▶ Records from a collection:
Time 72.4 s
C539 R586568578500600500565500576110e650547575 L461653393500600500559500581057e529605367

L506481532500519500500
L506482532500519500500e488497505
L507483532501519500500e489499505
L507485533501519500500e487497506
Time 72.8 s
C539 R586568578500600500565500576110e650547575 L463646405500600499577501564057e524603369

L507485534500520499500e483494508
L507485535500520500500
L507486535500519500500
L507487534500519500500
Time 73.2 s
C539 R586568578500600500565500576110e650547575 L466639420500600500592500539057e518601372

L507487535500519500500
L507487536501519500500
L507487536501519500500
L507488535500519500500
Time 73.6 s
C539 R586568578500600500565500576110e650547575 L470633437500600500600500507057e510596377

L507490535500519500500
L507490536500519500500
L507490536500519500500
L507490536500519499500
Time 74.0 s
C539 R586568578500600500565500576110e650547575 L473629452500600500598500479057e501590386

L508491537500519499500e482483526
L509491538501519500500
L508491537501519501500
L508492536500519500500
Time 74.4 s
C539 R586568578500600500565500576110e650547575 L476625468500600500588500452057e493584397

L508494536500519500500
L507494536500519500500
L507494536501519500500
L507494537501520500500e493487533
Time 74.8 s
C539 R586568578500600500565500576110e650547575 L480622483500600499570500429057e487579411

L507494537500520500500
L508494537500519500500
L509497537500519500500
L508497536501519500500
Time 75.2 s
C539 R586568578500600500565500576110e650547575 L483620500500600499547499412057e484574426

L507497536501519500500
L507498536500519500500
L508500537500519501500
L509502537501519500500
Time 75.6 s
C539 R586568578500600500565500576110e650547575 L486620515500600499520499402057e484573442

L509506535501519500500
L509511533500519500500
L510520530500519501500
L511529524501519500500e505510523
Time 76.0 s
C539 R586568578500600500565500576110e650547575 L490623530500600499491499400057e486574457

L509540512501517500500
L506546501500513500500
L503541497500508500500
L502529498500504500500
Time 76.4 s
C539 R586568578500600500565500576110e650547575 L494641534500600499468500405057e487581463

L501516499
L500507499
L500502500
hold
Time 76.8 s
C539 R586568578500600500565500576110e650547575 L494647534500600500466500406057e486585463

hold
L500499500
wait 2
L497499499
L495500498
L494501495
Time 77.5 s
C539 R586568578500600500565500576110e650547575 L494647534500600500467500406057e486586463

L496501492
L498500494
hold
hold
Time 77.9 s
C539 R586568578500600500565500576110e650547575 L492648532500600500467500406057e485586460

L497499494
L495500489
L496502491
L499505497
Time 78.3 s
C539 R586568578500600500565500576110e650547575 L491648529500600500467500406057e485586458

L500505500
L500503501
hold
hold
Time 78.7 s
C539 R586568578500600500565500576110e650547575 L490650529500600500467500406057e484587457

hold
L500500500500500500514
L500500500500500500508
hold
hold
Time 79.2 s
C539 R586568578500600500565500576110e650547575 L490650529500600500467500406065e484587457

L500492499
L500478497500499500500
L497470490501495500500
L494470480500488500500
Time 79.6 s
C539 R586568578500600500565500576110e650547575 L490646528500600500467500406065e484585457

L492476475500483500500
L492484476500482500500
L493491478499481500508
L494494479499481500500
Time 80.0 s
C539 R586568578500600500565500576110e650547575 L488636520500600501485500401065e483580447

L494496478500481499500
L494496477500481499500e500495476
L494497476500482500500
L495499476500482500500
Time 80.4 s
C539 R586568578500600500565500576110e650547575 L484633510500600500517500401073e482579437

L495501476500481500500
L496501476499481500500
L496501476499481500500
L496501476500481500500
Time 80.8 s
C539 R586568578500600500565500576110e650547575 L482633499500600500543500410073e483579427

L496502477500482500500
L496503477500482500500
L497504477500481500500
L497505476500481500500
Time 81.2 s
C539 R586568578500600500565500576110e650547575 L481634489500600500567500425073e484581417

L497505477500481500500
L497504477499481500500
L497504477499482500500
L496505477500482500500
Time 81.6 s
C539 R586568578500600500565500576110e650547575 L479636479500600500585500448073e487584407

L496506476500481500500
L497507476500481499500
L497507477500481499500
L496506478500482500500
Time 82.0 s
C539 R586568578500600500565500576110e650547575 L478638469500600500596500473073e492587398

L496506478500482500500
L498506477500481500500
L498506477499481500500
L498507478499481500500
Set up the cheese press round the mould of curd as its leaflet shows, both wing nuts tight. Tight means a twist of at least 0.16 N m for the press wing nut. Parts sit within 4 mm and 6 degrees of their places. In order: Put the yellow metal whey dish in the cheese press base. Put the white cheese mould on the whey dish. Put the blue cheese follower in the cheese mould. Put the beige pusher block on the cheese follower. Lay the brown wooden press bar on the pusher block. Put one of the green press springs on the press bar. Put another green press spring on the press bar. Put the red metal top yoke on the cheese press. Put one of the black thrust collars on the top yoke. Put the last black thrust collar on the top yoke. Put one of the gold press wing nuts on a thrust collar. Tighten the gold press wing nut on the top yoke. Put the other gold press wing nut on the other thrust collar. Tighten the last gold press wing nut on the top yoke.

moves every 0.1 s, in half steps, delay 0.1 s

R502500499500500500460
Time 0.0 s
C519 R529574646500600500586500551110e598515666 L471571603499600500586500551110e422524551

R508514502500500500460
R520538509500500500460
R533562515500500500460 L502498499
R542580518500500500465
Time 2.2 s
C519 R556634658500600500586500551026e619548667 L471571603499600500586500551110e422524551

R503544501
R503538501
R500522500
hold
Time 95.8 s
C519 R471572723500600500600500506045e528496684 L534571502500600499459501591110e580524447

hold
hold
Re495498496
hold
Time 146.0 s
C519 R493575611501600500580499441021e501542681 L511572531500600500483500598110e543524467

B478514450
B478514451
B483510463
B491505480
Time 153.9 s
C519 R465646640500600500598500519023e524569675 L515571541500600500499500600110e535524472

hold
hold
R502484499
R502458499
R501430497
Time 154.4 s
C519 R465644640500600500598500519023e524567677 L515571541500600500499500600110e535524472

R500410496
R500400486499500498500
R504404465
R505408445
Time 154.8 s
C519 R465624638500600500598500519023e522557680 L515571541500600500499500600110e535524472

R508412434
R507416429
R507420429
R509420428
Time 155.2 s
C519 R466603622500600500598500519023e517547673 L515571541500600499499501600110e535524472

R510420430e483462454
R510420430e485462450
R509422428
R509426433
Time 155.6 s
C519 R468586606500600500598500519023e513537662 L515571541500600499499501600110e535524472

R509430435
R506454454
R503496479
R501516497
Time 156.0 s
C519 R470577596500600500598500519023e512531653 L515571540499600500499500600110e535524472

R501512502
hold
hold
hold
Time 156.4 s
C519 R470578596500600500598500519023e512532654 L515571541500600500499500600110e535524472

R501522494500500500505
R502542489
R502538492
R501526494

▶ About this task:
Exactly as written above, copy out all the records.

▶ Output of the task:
Time 72.4 s
C539 R586568578500600500565500576110e650547575 L461653393500600500559500581057e529605367

L506481532500519500500
L506482532500519500500e488497505
L507483532501519500500e489499505
L507485533501519500500e487497506
Time 72.8 s
C539 R586568578500600500565500576110e650547575 L463646405500600499577501564057e524603369

L507485534500520499500e483494508
L507485535500520500500
L507486535500519500500
L507487534500519500500
Time 73.2 s
C539 R586568578500600500565500576110e650547575 L466639420500600500592500539057e518601372

L507487535500519500500
L507487536501519500500
L507487536501519500500
L507488535500519500500
Time 73.6 s
C539 R586568578500600500565500576110e650547575 L470633437500600500600500507057e510596377

L507490535500519500500
L507490536500519500500
L507490536500519500500
L507490536500519499500
Time 74.0 s
C539 R586568578500600500565500576110e650547575 L473629452500600500598500479057e501590386

L508491537500519499500e482483526
L509491538501519500500
L508491537501519501500
L508492536500519500500
Time 74.4 s
C539 R586568578500600500565500576110e650547575 L476625468500600500588500452057e493584397

L508494536500519500500
L507494536500519500500
L507494536501519500500
L507494537501520500500e493487533
Time 74.8 s
C539 R586568578500600500565500576110e650547575 L480622483500600499570500429057e487579411

L507494537500520500500
L508494537500519500500
L509497537500519500500
L508497536501519500500
Time 75.2 s
C539 R586568578500600500565500576110e650547575 L483620500500600499547499412057e484574426

L507497536501519500500
L507498536500519500500
L508500537500519501500
L509502537501519500500
Time 75.6 s
C539 R586568578500600500565500576110e650547575 L486620515500600499520499402057e484573442

L509506535501519500500
L509511533500519500500
L510520530500519501500
L511529524501519500500e505510523
Time 76.0 s
C539 R586568578500600500565500576110e650547575 L490623530500600499491499400057e486574457

L509540512501517500500
L506546501500513500500
L503541497500508500500
L502529498500504500500
Time 76.4 s
C539 R586568578500600500565500576110e650547575 L494641534500600499468500405057e487581463

L501516499
L500507499
L500502500
hold
Time 76.8 s
C539 R586568578500600500565500576110e650547575 L494647534500600500466500406057e486585463

hold
L500499500
wait 2
L497499499
L495500498
L494501495
Time 77.5 s
C539 R586568578500600500565500576110e650547575 L494647534500600500467500406057e486586463

L496501492
L498500494
hold
hold
Time 77.9 s
C539 R586568578500600500565500576110e650547575 L492648532500600500467500406057e485586460

L497499494
L495500489
L496502491
L499505497
Time 78.3 s
C539 R586568578500600500565500576110e650547575 L491648529500600500467500406057e485586458

L500505500
L500503501
hold
hold
Time 78.7 s
C539 R586568578500600500565500576110e650547575 L490650529500600500467500406057e484587457

hold
L500500500500500500514
L500500500500500500508
hold
hold
Time 79.2 s
C539 R586568578500600500565500576110e650547575 L490650529500600500467500406065e484587457

L500492499
L500478497500499500500
L497470490501495500500
L494470480500488500500
Time 79.6 s
C539 R586568578500600500565500576110e650547575 L490646528500600500467500406065e484585457

L492476475500483500500
L492484476500482500500
L493491478499481500508
L494494479499481500500
Time 80.0 s
C539 R586568578500600500565500576110e650547575 L488636520500600501485500401065e483580447

L494496478500481499500
L494496477500481499500e500495476
L494497476500482500500
L495499476500482500500
Time 80.4 s
C539 R586568578500600500565500576110e650547575 L484633510500600500517500401073e482579437

L495501476500481500500
L496501476499481500500
L496501476499481500500
L496501476500481500500
Time 80.8 s
C539 R586568578500600500565500576110e650547575 L482633499500600500543500410073e483579427

L496502477500482500500
L496503477500482500500
L497504477500481500500
L497505476500481500500
Time 81.2 s
C539 R586568578500600500565500576110e650547575 L481634489500600500567500425073e484581417

L497505477500481500500
L497504477499481500500
L497504477499482500500
L496505477500482500500
Time 81.6 s
C539 R586568578500600500565500576110e650547575 L479636479500600500585500448073e487584407

L496506476500481500500
L497507476500481499500
L497507477500481499500
L496506478500482500500
Time 82.0 s
C539 R586568578500600500565500576110e650547575 L478638469500600500596500473073e492587398

L496506478500482500500
L498506477500481500500
L498506477499481500500
L498507478499481500500
Set up the cheese press round the mould of curd as its leaflet shows, both wing nuts tight. Tight means a twist of at least 0.16 N m for the press wing nut. Parts sit within 4 mm and 6 degrees of their places. In order: Put the yellow metal whey dish in the cheese press base. Put the white cheese mould on the whey dish. Put the blue cheese follower in the cheese mould. Put the beige pusher block on the cheese follower. Lay the brown wooden press bar on the pusher block. Put one of the green press springs on the press bar. Put another green press spring on the press bar. Put the red metal top yoke on the cheese press. Put one of the black thrust collars on the top yoke. Put the last black thrust collar on the top yoke. Put one of the gold press wing nuts on a thrust collar. Tighten the gold press wing nut on the top yoke. Put the other gold press wing nut on the other thrust collar. Tighten the last gold press wing nut on the top yoke.

moves every 0.1 s, in half steps, delay 0.1 s

R502500499500500500460
Time 0.0 s
C519 R529574646500600500586500551110e598515666 L471571603499600500586500551110e422524551

R508514502500500500460
R520538509500500500460
R533562515500500500460 L502498499
R542580518500500500465
Time 2.2 s
C519 R556634658500600500586500551026e619548667 L471571603499600500586500551110e422524551

R503544501
R503538501
R500522500
hold
Time 95.8 s
C519 R471572723500600500600500506045e528496684 L534571502500600499459501591110e580524447

hold
hold
Re495498496
hold
Time 146.0 s
C519 R493575611501600500580499441021e501542681 L511572531500600500483500598110e543524467

B478514450
B478514451
B483510463
B491505480
Time 153.9 s
C519 R465646640500600500598500519023e524569675 L515571541500600500499500600110e535524472

hold
hold
R502484499
R502458499
R501430497
Time 154.4 s
C519 R465644640500600500598500519023e524567677 L515571541500600500499500600110e535524472

R500410496
R500400486499500498500
R504404465
R505408445
Time 154.8 s
C519 R465624638500600500598500519023e522557680 L515571541500600500499500600110e535524472

R508412434
R507416429
R507420429
R509420428
Time 155.2 s
C519 R466603622500600500598500519023e517547673 L515571541500600499499501600110e535524472

R510420430e483462454
R510420430e485462450
R509422428
R509426433
Time 155.6 s
C519 R468586606500600500598500519023e513537662 L515571541500600499499501600110e535524472

R509430435
R506454454
R503496479
R501516497
Time 156.0 s
C519 R470577596500600500598500519023e512531653 L515571540499600500499500600110e535524472

R501512502
hold
hold
hold
Time 156.4 s
C519 R470578596500600500598500519023e512532654 L515571541500600500499500600110e535524472

R501522494500500500505
R502542489
R502538492
R501526494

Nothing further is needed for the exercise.